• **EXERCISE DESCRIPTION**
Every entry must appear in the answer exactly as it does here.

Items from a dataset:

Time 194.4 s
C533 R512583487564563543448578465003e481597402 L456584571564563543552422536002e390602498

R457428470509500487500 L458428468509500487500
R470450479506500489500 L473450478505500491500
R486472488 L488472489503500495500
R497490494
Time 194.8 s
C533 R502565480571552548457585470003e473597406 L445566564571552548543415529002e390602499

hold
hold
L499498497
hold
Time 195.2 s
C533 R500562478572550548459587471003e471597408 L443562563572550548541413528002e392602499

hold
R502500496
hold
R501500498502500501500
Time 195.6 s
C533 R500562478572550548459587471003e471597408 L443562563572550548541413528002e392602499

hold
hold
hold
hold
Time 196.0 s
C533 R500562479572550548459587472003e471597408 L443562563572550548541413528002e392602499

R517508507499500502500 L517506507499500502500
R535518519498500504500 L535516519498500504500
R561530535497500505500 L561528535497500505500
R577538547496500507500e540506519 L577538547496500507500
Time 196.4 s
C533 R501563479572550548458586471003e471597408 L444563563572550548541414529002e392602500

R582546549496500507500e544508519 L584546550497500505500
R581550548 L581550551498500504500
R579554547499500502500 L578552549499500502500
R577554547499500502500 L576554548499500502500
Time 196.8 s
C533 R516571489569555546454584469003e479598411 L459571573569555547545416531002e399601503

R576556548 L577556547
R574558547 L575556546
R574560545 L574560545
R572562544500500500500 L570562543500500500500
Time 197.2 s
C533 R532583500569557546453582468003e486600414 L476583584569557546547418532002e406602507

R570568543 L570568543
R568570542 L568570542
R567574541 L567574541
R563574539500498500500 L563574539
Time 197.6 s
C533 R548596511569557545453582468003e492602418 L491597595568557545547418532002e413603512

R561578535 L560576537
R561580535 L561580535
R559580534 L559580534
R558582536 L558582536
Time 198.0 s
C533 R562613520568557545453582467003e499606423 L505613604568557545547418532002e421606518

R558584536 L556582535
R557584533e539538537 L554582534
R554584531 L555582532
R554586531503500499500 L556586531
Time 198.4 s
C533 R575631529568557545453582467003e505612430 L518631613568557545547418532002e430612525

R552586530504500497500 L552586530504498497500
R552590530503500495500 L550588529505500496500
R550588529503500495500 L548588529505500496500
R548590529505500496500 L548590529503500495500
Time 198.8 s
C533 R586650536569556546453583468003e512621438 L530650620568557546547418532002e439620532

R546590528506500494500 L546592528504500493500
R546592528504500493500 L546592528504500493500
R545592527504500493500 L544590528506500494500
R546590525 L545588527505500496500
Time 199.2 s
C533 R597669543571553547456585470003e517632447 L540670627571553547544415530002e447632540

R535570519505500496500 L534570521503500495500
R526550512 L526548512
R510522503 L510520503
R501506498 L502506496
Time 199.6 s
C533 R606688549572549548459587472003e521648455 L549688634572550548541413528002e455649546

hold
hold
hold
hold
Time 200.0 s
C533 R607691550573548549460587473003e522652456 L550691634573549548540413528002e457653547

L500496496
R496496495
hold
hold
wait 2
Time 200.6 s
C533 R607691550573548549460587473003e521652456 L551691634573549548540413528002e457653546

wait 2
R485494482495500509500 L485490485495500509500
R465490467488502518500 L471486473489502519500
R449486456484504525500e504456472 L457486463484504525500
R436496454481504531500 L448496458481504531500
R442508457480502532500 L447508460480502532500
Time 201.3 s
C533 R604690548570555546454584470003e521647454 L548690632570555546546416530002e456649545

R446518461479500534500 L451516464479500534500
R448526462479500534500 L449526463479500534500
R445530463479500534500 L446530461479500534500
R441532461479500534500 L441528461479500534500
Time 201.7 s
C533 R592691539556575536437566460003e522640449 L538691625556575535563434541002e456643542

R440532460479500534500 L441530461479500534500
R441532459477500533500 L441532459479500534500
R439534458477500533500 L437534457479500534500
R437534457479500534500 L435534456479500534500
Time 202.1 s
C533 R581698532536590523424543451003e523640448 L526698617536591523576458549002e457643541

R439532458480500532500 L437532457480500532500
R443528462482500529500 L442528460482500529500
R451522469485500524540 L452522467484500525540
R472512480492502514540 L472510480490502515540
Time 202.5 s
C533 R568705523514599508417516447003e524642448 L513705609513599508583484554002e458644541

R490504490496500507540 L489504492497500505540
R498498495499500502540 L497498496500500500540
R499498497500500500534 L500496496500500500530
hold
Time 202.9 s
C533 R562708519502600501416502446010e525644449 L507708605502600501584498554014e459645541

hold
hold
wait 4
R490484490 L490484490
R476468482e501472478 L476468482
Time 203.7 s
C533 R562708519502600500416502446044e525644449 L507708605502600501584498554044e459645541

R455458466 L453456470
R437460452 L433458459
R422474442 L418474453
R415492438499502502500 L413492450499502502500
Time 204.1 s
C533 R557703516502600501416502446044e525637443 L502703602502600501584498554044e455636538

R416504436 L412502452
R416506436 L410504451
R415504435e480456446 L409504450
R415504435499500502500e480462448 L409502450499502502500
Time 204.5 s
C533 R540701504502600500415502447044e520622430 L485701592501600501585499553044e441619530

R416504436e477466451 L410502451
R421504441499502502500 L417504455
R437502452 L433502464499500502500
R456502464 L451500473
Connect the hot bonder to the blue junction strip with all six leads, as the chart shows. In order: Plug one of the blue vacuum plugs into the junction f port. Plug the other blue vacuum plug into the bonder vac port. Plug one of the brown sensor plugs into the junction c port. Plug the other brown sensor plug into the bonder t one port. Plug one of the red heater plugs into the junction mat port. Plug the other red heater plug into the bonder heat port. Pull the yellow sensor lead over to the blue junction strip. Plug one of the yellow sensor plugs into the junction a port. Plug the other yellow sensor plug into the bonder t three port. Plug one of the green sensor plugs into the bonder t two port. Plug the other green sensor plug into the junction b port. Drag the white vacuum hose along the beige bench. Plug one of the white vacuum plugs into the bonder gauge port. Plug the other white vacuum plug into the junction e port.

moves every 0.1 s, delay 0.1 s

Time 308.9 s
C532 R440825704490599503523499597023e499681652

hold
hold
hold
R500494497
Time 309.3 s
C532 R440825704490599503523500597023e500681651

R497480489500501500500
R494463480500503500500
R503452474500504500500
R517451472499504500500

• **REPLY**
Time 194.4 s
C533 R512583487564563543448578465003e481597402 L456584571564563543552422536002e390602498

R457428470509500487500 L458428468509500487500
R470450479506500489500 L473450478505500491500
R486472488 L488472489503500495500
R497490494
Time 194.8 s
C533 R502565480571552548457585470003e473597406 L445566564571552548543415529002e390602499

hold
hold
L499498497
hold
Time 195.2 s
C533 R500562478572550548459587471003e471597408 L443562563572550548541413528002e392602499

hold
R502500496
hold
R501500498502500501500
Time 195.6 s
C533 R500562478572550548459587471003e471597408 L443562563572550548541413528002e392602499

hold
hold
hold
hold
Time 196.0 s
C533 R500562479572550548459587472003e471597408 L443562563572550548541413528002e392602499

R517508507499500502500 L517506507499500502500
R535518519498500504500 L535516519498500504500
R561530535497500505500 L561528535497500505500
R577538547496500507500e540506519 L577538547496500507500
Time 196.4 s
C533 R501563479572550548458586471003e471597408 L444563563572550548541414529002e392602500

R582546549496500507500e544508519 L584546550497500505500
R581550548 L581550551498500504500
R579554547499500502500 L578552549499500502500
R577554547499500502500 L576554548499500502500
Time 196.8 s
C533 R516571489569555546454584469003e479598411 L459571573569555547545416531002e399601503

R576556548 L577556547
R574558547 L575556546
R574560545 L574560545
R572562544500500500500 L570562543500500500500
Time 197.2 s
C533 R532583500569557546453582468003e486600414 L476583584569557546547418532002e406602507

R570568543 L570568543
R568570542 L568570542
R567574541 L567574541
R563574539500498500500 L563574539
Time 197.6 s
C533 R548596511569557545453582468003e492602418 L491597595568557545547418532002e413603512

R561578535 L560576537
R561580535 L561580535
R559580534 L559580534
R558582536 L558582536
Time 198.0 s
C533 R562613520568557545453582467003e499606423 L505613604568557545547418532002e421606518

R558584536 L556582535
R557584533e539538537 L554582534
R554584531 L555582532
R554586531503500499500 L556586531
Time 198.4 s
C533 R575631529568557545453582467003e505612430 L518631613568557545547418532002e430612525

R552586530504500497500 L552586530504498497500
R552590530503500495500 L550588529505500496500
R550588529503500495500 L548588529505500496500
R548590529505500496500 L548590529503500495500
Time 198.8 s
C533 R586650536569556546453583468003e512621438 L530650620568557546547418532002e439620532

R546590528506500494500 L546592528504500493500
R546592528504500493500 L546592528504500493500
R545592527504500493500 L544590528506500494500
R546590525 L545588527505500496500
Time 199.2 s
C533 R597669543571553547456585470003e517632447 L540670627571553547544415530002e447632540

R535570519505500496500 L534570521503500495500
R526550512 L526548512
R510522503 L510520503
R501506498 L502506496
Time 199.6 s
C533 R606688549572549548459587472003e521648455 L549688634572550548541413528002e455649546

hold
hold
hold
hold
Time 200.0 s
C533 R607691550573548549460587473003e522652456 L550691634573549548540413528002e457653547

L500496496
R496496495
hold
hold
wait 2
Time 200.6 s
C533 R607691550573548549460587473003e521652456 L551691634573549548540413528002e457653546

wait 2
R485494482495500509500 L485490485495500509500
R465490467488502518500 L471486473489502519500
R449486456484504525500e504456472 L457486463484504525500
R436496454481504531500 L448496458481504531500
R442508457480502532500 L447508460480502532500
Time 201.3 s
C533 R604690548570555546454584470003e521647454 L548690632570555546546416530002e456649545

R446518461479500534500 L451516464479500534500
R448526462479500534500 L449526463479500534500
R445530463479500534500 L446530461479500534500
R441532461479500534500 L441528461479500534500
Time 201.7 s
C533 R592691539556575536437566460003e522640449 L538691625556575535563434541002e456643542

R440532460479500534500 L441530461479500534500
R441532459477500533500 L441532459479500534500
R439534458477500533500 L437534457479500534500
R437534457479500534500 L435534456479500534500
Time 202.1 s
C533 R581698532536590523424543451003e523640448 L526698617536591523576458549002e457643541

R439532458480500532500 L437532457480500532500
R443528462482500529500 L442528460482500529500
R451522469485500524540 L452522467484500525540
R472512480492502514540 L472510480490502515540
Time 202.5 s
C533 R568705523514599508417516447003e524642448 L513705609513599508583484554002e458644541

R490504490496500507540 L489504492497500505540
R498498495499500502540 L497498496500500500540
R499498497500500500534 L500496496500500500530
hold
Time 202.9 s
C533 R562708519502600501416502446010e525644449 L507708605502600501584498554014e459645541

hold
hold
wait 4
R490484490 L490484490
R476468482e501472478 L476468482
Time 203.7 s
C533 R562708519502600500416502446044e525644449 L507708605502600501584498554044e459645541

R455458466 L453456470
R437460452 L433458459
R422474442 L418474453
R415492438499502502500 L413492450499502502500
Time 204.1 s
C533 R557703516502600501416502446044e525637443 L502703602502600501584498554044e455636538

R416504436 L412502452
R416506436 L410504451
R415504435e480456446 L409504450
R415504435499500502500e480462448 L409502450499502502500
Time 204.5 s
C533 R540701504502600500415502447044e520622430 L485701592501600501585499553044e441619530

R416504436e477466451 L410502451
R421504441499502502500 L417504455
R437502452 L433502464499500502500
R456502464 L451500473
Connect the hot bonder to the blue junction strip with all six leads, as the chart shows. In order: Plug one of the blue vacuum plugs into the junction f port. Plug the other blue vacuum plug into the bonder vac port. Plug one of the brown sensor plugs into the junction c port. Plug the other brown sensor plug into the bonder t one port. Plug one of the red heater plugs into the junction mat port. Plug the other red heater plug into the bonder heat port. Pull the yellow sensor lead over to the blue junction strip. Plug one of the yellow sensor plugs into the junction a port. Plug the other yellow sensor plug into the bonder t three port. Plug one of the green sensor plugs into the bonder t two port. Plug the other green sensor plug into the junction b port. Drag the white vacuum hose along the beige bench. Plug one of the white vacuum plugs into the bonder gauge port. Plug the other white vacuum plug into the junction e port.

moves every 0.1 s, delay 0.1 s

Time 308.9 s
C532 R440825704490599503523499597023e499681652

hold
hold
hold
R500494497
Time 309.3 s
C532 R440825704490599503523500597023e500681651

R497480489500501500500
R494463480500503500500
R503452474500504500500
R517451472499504500500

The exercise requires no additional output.